Часы проходили, а он все стоял на том же месте. Наконец, он увидел Евфимию и чуть не бегом кинулся ей на встречу.
— Ну, что она? — задыхаясь спрашивал он.
— Теперь она уснула, — ответила Евфимия, и слезы сверкнули на заплаканных глазах преданной служанки. — О, если бы ты видел, как севаста слаба, какой странный у нее взгляд!.. — Она остановилась, стараясь овладеть собой. — Я именно тебя искала, — продолжала она через мгновение. — Августейшая поручила мне передать тебе, что ей, во что бы то ни стало, надо с тобою увидаться. Приходи завтра на закате в сад, в беседку Орла — знаешь? Севаста сказала, что будет там, как бы себя ни чувствовала…
XII
Я понял те слезы, я понял те муки,
Где слово немеет, где царствуют звуки,
Где слышишь не песню, а душу певца,
Где дух покидает ненужное тело,
Где внемлешь, что радость не знает предела,
Где веришь, что счастью не будет конца.
А. А. Фет
А море Черное шумит не умолкая…
М. Ю. Лермонтов. («На смерть Кн. А. И. Одоевского»)

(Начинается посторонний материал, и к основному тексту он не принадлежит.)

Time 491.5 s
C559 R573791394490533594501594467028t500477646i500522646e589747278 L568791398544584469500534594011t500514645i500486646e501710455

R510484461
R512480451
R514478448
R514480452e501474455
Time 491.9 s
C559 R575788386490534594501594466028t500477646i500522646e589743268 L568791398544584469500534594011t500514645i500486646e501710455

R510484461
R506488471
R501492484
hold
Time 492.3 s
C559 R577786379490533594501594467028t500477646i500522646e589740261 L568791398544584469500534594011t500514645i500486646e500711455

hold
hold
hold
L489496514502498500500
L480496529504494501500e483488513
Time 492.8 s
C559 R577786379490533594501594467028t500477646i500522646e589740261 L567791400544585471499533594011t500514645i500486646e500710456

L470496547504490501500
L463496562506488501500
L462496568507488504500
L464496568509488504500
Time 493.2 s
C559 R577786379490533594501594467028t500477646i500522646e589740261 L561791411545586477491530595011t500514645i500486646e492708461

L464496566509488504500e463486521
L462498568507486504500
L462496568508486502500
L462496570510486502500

Узнав о новом обмороке Склирены, император пришел ее навестить и довольно долго пробыл у нее. Возвращаясь в свои покои, он приказал позвать к себе Константина Лихуда, Пселла и Склира.
Через несколько минут все три сановника уже сошлись у дверей царских покоев.
— Его величество очень расстроен… Кроме вас, он приказал никого не принимать, — сказал дежурный кувикуларий и бросился отворять им двери.
Мономах сидел в обитом пурпуром кресле и, низко склонив свою седую голову и закрыв лицо руками, горько плакал, как плачут маленькие дети.
Придворные остановились у входа и робким покашливанием дали знать о своем присутствии. Константин взглянул на них; они все трое упали на землю и, приблизясь к царю по данному им знаку, склонились, целуя край его одежды.
— Она умирает!.. — всхлипывая, проговорил старик, и новые слезы закапали сквозь пальцы его рук.
Слепой протостратор опустился на колени и, поймав руку царя, начал целовать ее.
— Солнце мое, не огорчай себя, — говорил он, — не порти слезами ясных очей своих: Бог даст — севаста поправится… все в воле Божией.
— Пселл, — подавляя рыдания, обратился Мономах к ученому, — ты беседовал с нею за мгновение до обморока; не говорила ли она тебе чего особенного? Не была ли чем-либо расстроена?